I think there is no proof either way. I personally believe in God and am in fact Christian, but that is a personal choice based on faith and I have great respect for people who have chosen other faiths or who believe that there is no God.

This however is different. It can be shown that certain security measures actually are quite useful (sturdy, locked cockpit doors separating pilots and passengers for instance.) It can be shown that others are completely ineffective at their stated goals and seek only to avoid "donothingism" and fall into security theater




For purposes of keeping the discussion on topic, can we just assume dlikhten's comment is specifically about people whose belief in God is based on Pascal's wager, and not about believers in general?


Its a shame people down-voted this. This is exactly what I meant. I care not about existence vs non-existence but the way people treat it.


To be fair, it could be said the analogy falls a little flat if Pascal's Wager is almost invariably considered only as an ad hoc rationalisation for things people genuinely believe to be true.


I am in no way claiming the existence or non existence of god. However I am claiming that security measures are exactly like the belief in god (probably a correction is exactly like religions). It makes no difference if it's true.


What evidence is there that supports the existence of a supernatural being?

No, I think the TSA and religion are quite similar.


>No, I think the TSA and religion are quite similar.

that's absolutely right. There is though a difference between a God and Organized Religion. For all we know Q is as God as any other and i do hope what he exists and enjoys the TNG on Netflix as much as i do :)


Remember that time that Q was forced to become human and was hunted down by that cloud entity for the horrors he inflicted on their culture? Yea... All hail Q.

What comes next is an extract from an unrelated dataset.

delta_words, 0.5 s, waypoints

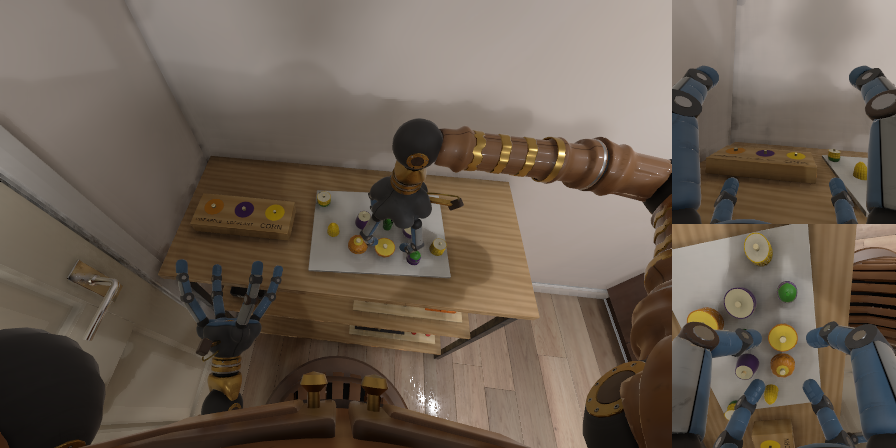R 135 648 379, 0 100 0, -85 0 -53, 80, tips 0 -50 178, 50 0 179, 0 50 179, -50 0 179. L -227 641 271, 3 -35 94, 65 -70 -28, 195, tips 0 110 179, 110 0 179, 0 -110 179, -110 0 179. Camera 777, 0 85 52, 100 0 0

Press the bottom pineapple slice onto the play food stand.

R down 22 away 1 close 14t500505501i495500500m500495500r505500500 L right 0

Do you think atheists will go to hell?


> arguments both for an against the existence of God.

Arguments are one thing, evidence is something else.

> believe there is no God

That isn't what atheism is, or at least that isn't what most English-speaking people who describe themselves as atheist mean by it. Western atheists think the existence of any deities is unproven; it is not supported by the evidence.


That isn't what atheism is, or at least that isn't what most English-speaking people who describe themselves as atheist mean by it. Western atheists think the existence of any deities is unproven; it is not supported by the evidence.

That's not atheism, that's agnosticism.


Ponder the following: I'm agnostic in the same way I'm 'agnostic' about the existence of unicorns.


Agnosticism is a faith claim: It's claiming that we can never know anything about a deity.

I'm an atheist. I say the existence of a deity is both unproven and highly unlikely given the current evidence.


.. and until the time that it is otherwise proven, an atheist doesn't believe in a deity.


There is of course, a huge difference between not believing in something and believing that it must not be.